Archivo - Una joven usuaria de audífonos. - Óscar J.Barroso - Europa Press - Archivo
MADRID 5 Mar. (EUROPA PRESS) -
La Confederación Estatal de Personas Sordas (CNSE) ha publicado un Protocolo de Atención a Familias con Miembros Sordos, que recoge procedimientos específicos para garantizar una atención "equitativa y accesible" a familias con miembros sordos, "eliminando barreras que dificultan la interacción con el entorno" y promoviendo "la plena participación" de estas familias en los servicios y recursos disponibles.

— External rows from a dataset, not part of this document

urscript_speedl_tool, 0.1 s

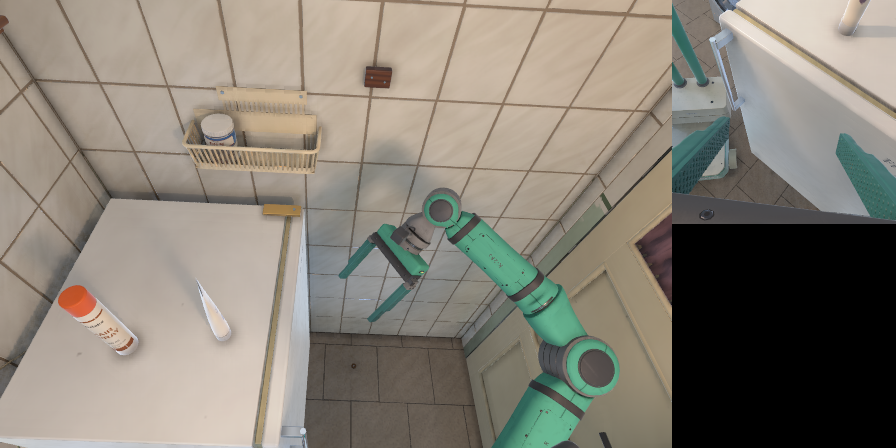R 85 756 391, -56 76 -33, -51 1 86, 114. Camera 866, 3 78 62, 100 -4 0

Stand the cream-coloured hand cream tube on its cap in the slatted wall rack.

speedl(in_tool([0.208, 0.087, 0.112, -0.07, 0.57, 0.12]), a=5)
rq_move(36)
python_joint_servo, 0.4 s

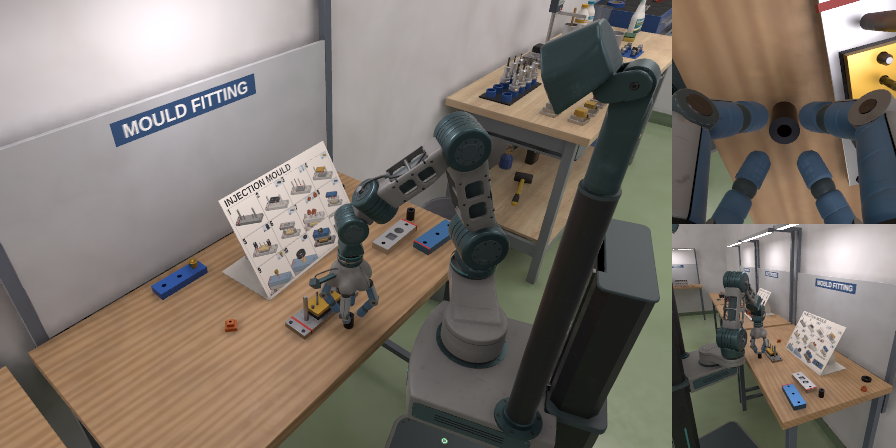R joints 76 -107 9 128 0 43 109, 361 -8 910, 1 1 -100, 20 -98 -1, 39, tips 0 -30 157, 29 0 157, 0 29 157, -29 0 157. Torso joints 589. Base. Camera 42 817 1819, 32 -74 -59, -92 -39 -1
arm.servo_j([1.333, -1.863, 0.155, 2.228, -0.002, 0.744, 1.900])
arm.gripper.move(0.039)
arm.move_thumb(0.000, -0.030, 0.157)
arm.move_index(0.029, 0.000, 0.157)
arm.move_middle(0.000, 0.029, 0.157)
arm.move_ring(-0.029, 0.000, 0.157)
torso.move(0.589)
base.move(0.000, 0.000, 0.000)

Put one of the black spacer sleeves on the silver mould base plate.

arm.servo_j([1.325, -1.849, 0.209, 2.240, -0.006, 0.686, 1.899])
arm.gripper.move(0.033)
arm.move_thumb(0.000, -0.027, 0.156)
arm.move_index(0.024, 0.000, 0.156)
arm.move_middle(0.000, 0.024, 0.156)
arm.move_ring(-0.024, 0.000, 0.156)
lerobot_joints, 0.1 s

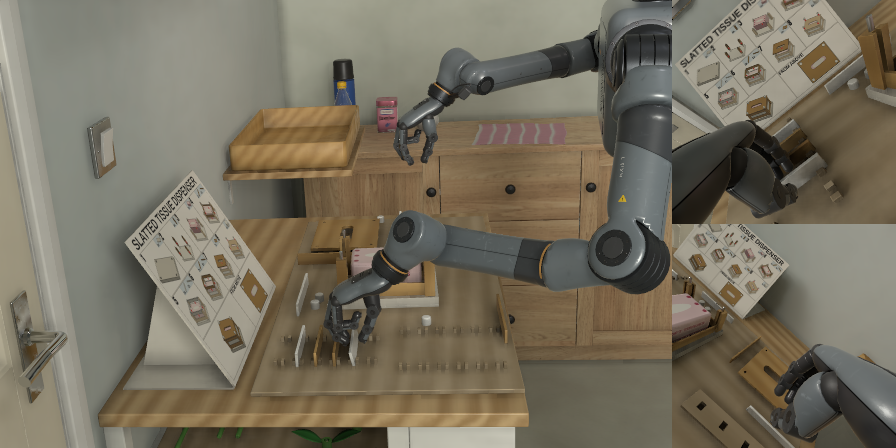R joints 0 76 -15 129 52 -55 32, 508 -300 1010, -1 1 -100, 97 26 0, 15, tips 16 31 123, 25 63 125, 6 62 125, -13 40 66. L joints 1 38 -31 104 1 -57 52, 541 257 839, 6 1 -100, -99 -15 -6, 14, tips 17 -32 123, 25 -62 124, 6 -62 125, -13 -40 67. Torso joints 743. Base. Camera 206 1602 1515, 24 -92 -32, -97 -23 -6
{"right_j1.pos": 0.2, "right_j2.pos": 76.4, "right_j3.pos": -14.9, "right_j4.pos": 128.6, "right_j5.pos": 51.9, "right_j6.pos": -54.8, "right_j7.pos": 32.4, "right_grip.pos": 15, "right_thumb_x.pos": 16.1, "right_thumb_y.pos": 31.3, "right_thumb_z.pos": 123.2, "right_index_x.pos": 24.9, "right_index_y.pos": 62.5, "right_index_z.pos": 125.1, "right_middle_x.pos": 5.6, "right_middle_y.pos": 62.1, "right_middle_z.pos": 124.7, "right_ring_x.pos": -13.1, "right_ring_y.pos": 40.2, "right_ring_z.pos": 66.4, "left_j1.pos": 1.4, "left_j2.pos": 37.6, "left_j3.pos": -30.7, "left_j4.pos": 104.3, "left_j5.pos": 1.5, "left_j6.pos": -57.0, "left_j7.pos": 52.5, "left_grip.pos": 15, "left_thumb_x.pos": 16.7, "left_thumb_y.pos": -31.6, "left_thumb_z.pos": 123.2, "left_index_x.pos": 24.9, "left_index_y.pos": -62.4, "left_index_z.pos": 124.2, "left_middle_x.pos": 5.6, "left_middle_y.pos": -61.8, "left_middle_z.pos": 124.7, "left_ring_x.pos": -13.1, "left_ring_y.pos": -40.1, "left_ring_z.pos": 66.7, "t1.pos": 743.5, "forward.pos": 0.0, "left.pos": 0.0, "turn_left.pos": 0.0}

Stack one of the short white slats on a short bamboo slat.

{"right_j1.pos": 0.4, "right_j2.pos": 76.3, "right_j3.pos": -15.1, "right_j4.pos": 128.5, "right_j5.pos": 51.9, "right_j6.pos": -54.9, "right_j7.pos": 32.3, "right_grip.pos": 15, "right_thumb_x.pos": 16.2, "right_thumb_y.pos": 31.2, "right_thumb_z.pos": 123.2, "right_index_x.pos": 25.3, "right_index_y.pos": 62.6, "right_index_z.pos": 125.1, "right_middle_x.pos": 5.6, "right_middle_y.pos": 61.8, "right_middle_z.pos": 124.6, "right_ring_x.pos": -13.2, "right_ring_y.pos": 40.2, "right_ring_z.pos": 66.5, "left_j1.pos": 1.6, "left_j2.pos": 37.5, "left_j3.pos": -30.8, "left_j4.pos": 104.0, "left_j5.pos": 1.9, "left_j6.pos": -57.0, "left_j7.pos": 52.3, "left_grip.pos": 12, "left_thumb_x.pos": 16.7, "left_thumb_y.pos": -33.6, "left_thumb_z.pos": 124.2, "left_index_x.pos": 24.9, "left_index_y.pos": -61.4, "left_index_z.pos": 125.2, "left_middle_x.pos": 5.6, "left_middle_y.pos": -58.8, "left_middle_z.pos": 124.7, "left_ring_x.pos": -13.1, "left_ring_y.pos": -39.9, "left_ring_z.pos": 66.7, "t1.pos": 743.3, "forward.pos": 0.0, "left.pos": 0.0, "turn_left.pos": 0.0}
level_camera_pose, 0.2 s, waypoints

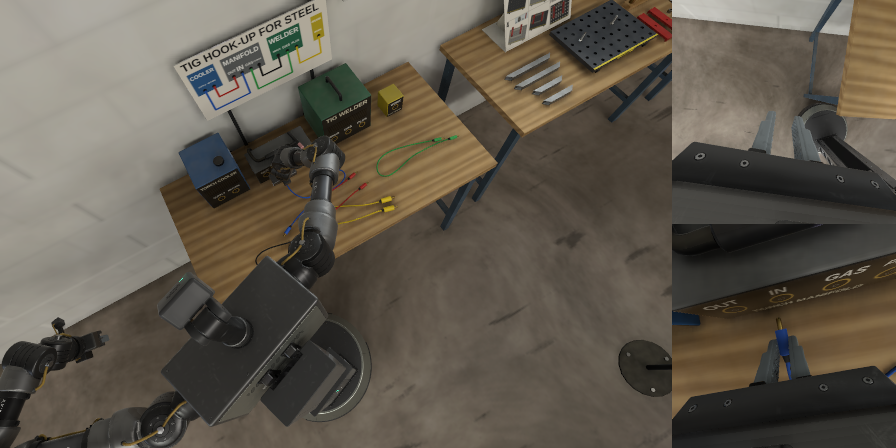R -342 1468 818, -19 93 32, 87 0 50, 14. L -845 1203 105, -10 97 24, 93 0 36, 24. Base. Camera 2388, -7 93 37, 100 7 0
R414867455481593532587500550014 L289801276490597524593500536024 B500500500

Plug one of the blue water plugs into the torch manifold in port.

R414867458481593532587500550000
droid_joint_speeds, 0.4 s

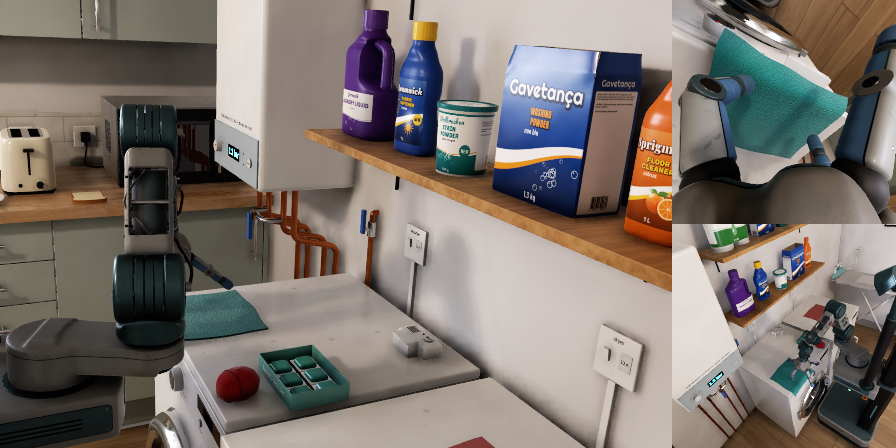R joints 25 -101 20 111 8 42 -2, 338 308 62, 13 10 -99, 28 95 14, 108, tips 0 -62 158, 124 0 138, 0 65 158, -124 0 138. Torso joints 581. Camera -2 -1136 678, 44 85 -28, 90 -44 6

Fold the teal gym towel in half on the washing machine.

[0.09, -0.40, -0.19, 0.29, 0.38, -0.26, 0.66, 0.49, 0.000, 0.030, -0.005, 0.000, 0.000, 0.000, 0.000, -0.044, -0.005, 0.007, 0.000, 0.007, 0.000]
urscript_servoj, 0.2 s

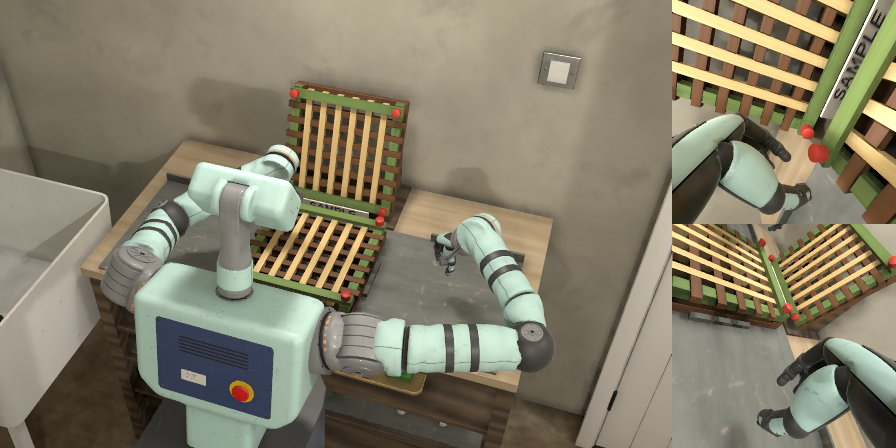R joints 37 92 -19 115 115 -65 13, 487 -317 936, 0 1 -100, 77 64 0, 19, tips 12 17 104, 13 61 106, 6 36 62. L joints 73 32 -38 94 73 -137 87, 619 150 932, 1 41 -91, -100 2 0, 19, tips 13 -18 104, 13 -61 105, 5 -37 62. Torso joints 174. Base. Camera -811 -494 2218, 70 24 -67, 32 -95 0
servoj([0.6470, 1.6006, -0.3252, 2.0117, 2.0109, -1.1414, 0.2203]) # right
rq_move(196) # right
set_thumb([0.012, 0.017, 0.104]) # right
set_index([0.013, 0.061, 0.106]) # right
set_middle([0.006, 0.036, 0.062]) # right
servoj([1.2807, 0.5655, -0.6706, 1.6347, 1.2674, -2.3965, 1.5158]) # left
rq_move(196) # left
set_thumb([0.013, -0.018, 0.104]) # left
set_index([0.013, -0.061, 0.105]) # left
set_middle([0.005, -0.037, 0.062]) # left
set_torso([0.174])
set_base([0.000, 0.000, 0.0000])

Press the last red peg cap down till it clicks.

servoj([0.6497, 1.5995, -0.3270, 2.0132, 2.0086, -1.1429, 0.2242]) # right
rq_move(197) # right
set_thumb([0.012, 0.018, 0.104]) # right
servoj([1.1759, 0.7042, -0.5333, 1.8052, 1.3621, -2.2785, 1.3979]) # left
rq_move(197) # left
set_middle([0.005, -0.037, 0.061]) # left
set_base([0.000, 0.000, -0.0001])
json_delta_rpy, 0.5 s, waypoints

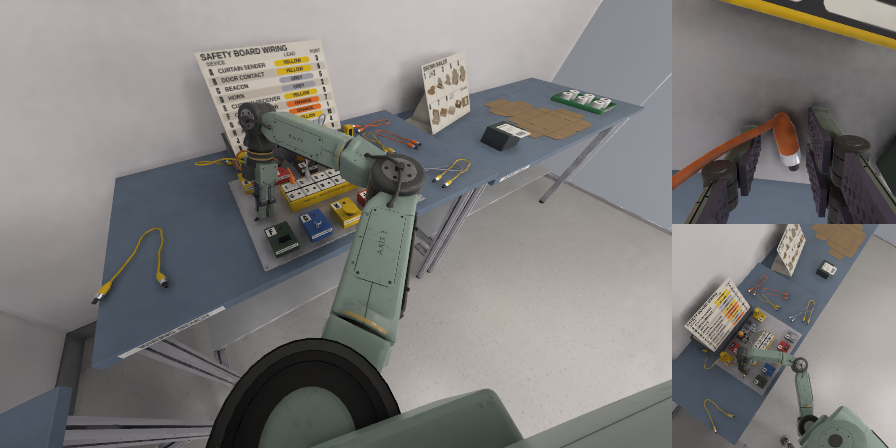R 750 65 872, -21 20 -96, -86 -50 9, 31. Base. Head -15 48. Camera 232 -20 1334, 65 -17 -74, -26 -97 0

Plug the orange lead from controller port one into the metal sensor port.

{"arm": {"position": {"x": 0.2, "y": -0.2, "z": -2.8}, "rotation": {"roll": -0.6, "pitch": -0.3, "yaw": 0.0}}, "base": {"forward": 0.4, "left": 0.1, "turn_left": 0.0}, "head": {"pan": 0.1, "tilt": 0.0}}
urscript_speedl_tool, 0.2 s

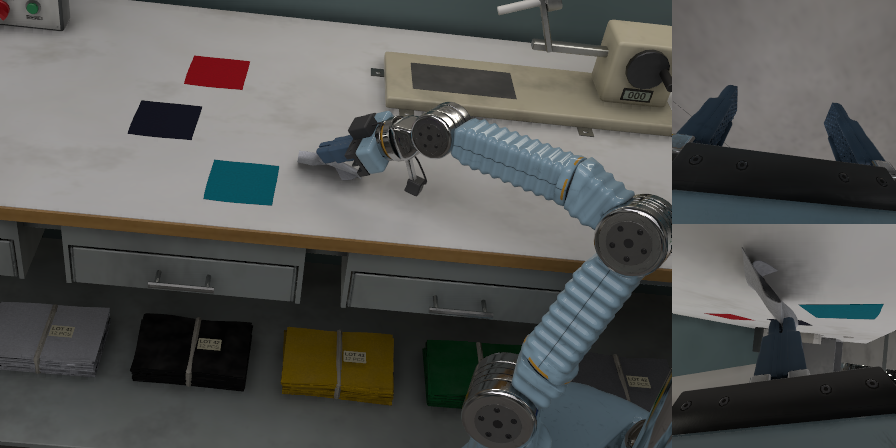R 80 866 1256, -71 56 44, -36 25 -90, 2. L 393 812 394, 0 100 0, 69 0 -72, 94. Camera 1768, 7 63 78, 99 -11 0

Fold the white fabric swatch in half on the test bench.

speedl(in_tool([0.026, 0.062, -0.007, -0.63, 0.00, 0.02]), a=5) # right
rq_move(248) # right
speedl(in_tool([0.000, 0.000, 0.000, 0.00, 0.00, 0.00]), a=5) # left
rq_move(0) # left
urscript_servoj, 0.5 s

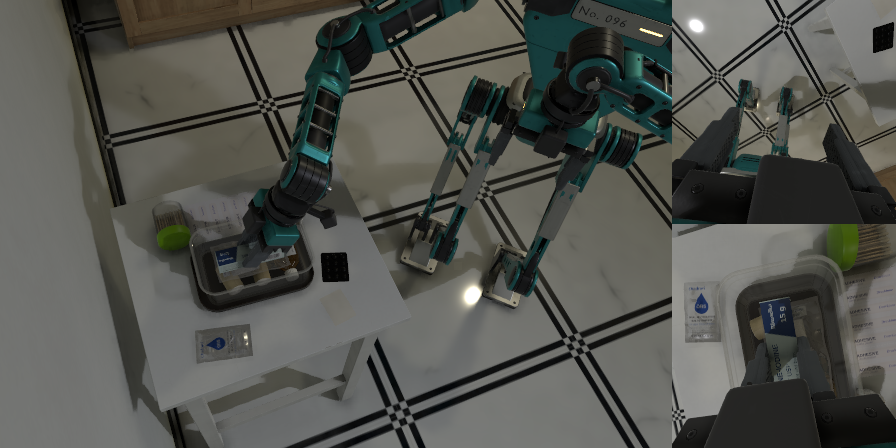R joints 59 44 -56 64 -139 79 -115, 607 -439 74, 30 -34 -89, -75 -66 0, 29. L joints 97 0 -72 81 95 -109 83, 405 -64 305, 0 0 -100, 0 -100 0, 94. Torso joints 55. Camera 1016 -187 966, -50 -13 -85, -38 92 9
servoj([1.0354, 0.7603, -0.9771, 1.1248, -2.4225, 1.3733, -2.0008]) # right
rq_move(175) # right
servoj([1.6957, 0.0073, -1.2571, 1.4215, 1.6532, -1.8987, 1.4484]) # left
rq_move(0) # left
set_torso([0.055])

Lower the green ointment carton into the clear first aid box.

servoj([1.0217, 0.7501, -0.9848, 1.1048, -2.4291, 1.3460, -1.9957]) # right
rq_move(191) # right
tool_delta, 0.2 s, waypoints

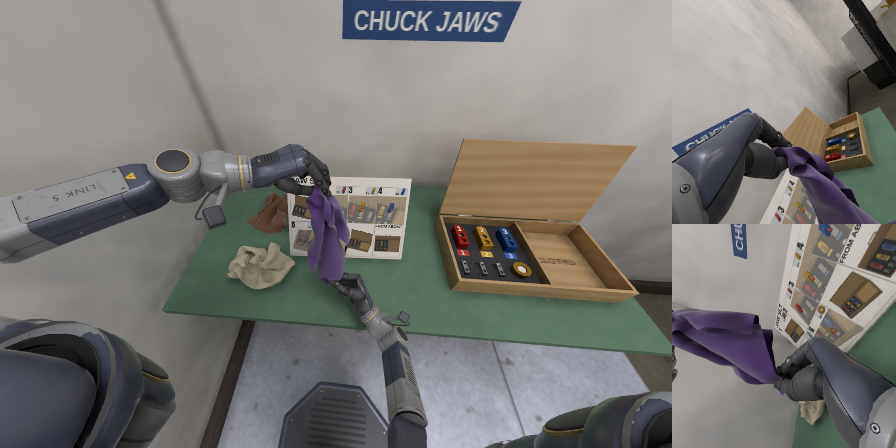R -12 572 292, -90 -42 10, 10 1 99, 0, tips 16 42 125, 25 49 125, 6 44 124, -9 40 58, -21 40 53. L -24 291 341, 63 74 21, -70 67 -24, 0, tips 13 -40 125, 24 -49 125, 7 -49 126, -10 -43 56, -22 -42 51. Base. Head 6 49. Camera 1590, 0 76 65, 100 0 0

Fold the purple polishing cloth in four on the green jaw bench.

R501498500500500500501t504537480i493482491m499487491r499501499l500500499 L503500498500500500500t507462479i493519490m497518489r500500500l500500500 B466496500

"No estamos ante situaciones aisladas, sino ante déficits estructurales del sistema que deben ser corregidos desde las políticas públicas", ha indicado el presidente de la CNSE, Roberto Suárez, este jueves, durante la presentación del documento, en la sede del Ministerio de Derechos Sociales, Consumo y Agenda 2030.
En este contexto, el nuevo protocolo establece un modelo organizado y evaluable de intervención que incluye "recepción accesible desde el primer contacto, diagnóstico participativo, asignación garantizada de recursos --interpretación en lengua de signos, mediación comunicativa, tecnología de apoyo y materiales accesibles-- y seguimiento continuo.
Según se lee en el protocolo, las familias con miembros sordos son diversas --"madres y padres oyentes con hijos sordos, madres y padres sordos con hijos oyentes, así como familias donde todos sus integrantes son sordos", así como "monoparentales, LGTBIQA+ y adoptivas, entre otras"--. Si bien, señala que todas ellas comparten "una necesidad esencial: un acceso lingüístico adaptado a su forma de percibir y comunicarse con el mundo".
Así, puntualiza que muchas de estas familias, cuando requieren apoyo o asesoramiento adaptado a sus necesidades específicas, "no se sienten plenamente atendidas", bien porque necesitan una atención más especializada, bien porque la información disponible resulta "insuficiente o sesgada" o no se la presentan de manera accesible y comprensible.
Ante esta situación, el protocolo busca facilitar el acceso a la información y a los servicios mediante estrategias de comunicación inclusivas y adaptadas a las necesidades específicas de las familias con miembros sordos. Esto incluye la disponibilidad de materiales en Lengua de Signos, subtitulación y otros formatos accesibles.
También quiere fomentar y garantizar el uso de la Lengua de Signos y otras herramientas de apoyo, reconociéndolas como "un derecho fundamental de las personas sordas y sus familias"; y capacitar al personal que trabaja en la atención a personas sordas y sus familias.
Suárez ha defendido que una atención inclusiva y de calidad no puede depender de la disponibilidad puntual de recursos ni de la sensibilidad individual de los profesionales, sino que "debe incorporarse de manera obligatoria y sistemática en todos los dispositivos de atención a las familias".
"El incumplimiento efectivo de la normativa vigente en materia de accesibilidad y derechos lingüísticos continúa generando desigualdad real", ha avisado.
PRIVACIÓN LINGÜÍSTICA
Además, el protocolo advierte de la privación lingüística en la infancia sorda, que se produce cuando el entorno del menor de edad no proporciona estímulos lingüísticos que el niño o niña pueda percibir y procesar con facilidad. La privación, según indica, puede volverse crónica si los espacios de socialización (familia, escuela o comunidad) no aseguran una comunicación estable, continua y con modelos lingüísticos competentes.
Ante esta situación, la CNSE subraya la importancia de garantizar de forma efectiva el acceso temprano y pleno a la lengua de signos, evitando situaciones que comprometan el desarrollo cognitivo, emocional y social de niñas y niños sordos.
"La igualdad formal no es suficiente. Necesitamos igualdad efectiva. Y eso implica planificación, recursos, formación obligatoria y evaluación de resultados", ha defendido Suárez, que ha instado a las administraciones públicas a adoptar este protocolo como referencia común en todo el Estado.